A rota percorrida pela segunda melhor colocada entre as brasileiras vai de respostas a acontecimentos globais, captura do comportamento do consumidor e uso do humor para cativar e engajar as pessoas até a aplicação de inteligência artificial com o objetivo de personalizar cards que auxiliam na comunicação de crianças no espectro autista, experiência trabalhada em “The Autism journey”. “Um projeto que é a união da tecnologia com o propósito de criar conexões”, lembra Juliana Leite, VP de projetos especiais e conteúdo criativo da Africa Creative.
O briefing apresentado pelos clientes é o ponto de partida dos projetos. Diversas possibilidades são exploradas, mas ao longo do processo criativo surgem provocações que diferem da ideia final que ganhou Leão. “Gostamos de desdobrar as necessidades dos nossos clientes e parceiros.
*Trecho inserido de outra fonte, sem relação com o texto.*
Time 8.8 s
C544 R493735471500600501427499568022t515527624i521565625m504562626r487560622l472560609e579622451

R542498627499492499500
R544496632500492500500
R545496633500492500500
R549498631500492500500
Quando avaliamos juntos e trazemos o cliente para o centro, invariavelmente chegamos em mais ideias robustas e assertivas”, sublinha Juliana.
Ao chegar à área de projetos especiais, as ideias passam por uma avaliação de viabilidade. Muitas vezes, é nesse momento que elas adquirem potência com outras plataformas e conexões. “Assim que exploramos as possibilidades para materializar a ideia, a criação passa a ter novas ferramentas para expandi-las, ou até mesmo transformá-las completamente”, esclarece Juliana.
Um dos parâmetros que devem ser considerados é a responsabilidade na criação, respaldada por parceiros capazes de endossar a iniciativa. Conhecer a história e a conduta dos clientes também é fundamental, seja para trabalhar o propósito das marcas ou para captar o comportamento orgânico dos consumidores. Pertinência para entrar nas conversas e efetividade são outras bases do trabalho.